The failure of a BAA to meet all of these requirements can attract substantial fines from the OCR. In 2016, the Care New England Health System was fined $400,000 for HIPAA violations, including the failure to update or revise a BAA signed in 2005. In 2013, the Raleigh Orthopaedic Clinic, P.A., was also issued a $750,000 fine for failing to obtain a BAA when contracting a third party vendor to  process old X-rays.

Five Largest HIPAA Fines of 2017

The following table details the largest HIPAA-related fines of 2017. Though it is rare that fines of that magnitude will be issued, they are illustrative of the severe nature of HIPAA breaches.

Organisation Nature of Breach Penalty Amount
Memorial Healthcare Systems Shared login credentials gave unauthorised employees access to PHI $5.5 million
Children’s Medical Centre Dallas Failure to encrypt devices. These devices were then removed from the property and subsequently lost. $3.2 million
CardioNet Lack of policies to protect PHI and ignorance of HIPAA requirements. $2.5 million
Memorial Hermann Health System Disclosing the name of a patient that attempted to commit fraud. $2.4 million
21st Century Oncology Inadequate encryption and security protection of PHI. $2.3 million

HIPAA Violations: Summary 

Since its inception in 1996, HIPAA has drastically changed how healthcare providers and related industries approach patient privacy. It continues to be updated in line with recent events and advancements in the field, and keeping up-to-date with such changes may pose a challenge for some CEs and BAs. Even so, the importance of HIPAA compliance cannot be underestimated: as well as threatening patients privacy and putting them at risk of becoming victims of fraud, violations also attract substantial penalties from the OCR.

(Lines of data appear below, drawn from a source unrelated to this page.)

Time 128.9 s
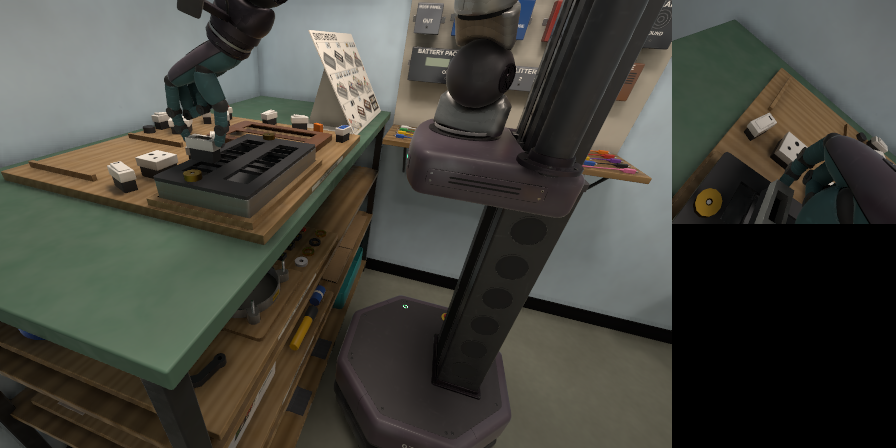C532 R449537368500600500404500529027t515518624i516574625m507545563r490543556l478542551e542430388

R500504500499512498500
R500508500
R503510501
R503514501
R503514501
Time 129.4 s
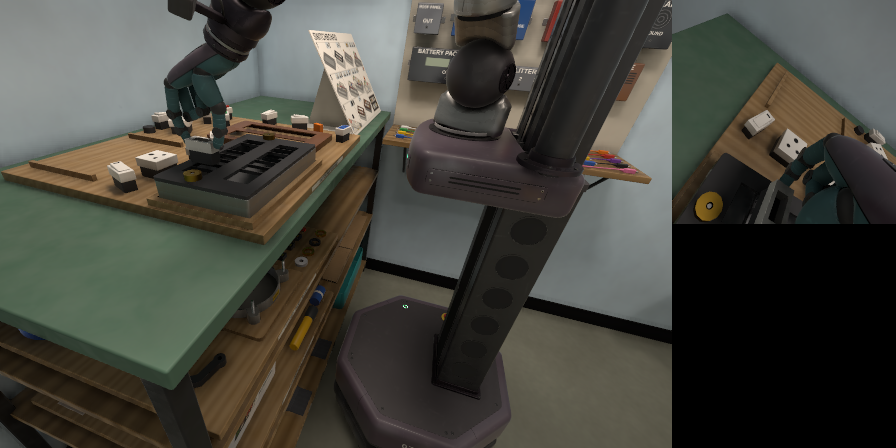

Not all violations are treated equally: as well as being characterised based on the nature of the breach (such as how many people were affected, what kind of data was lost, who accessed the data), the CE’s past history of HIPAA compliance and their willingness to engage in investigations are also considered. Many breaches will not result in any financial penalties, instead being resolved via corrective actions or future training. Some extreme cases can, however, result in multi-million dollar fines or even jail sentences. There are some simple things that CEs can do to avoid such penalties – primarily, conducting regular risk assessments and employee training sessions – though the malicious intent of others always poses a threat. The OCR is forgiving of unavoidable breaches caused by cyberattacks, but if someone within the organisation accesses data and sells it for a profit the most severe penalties will apply.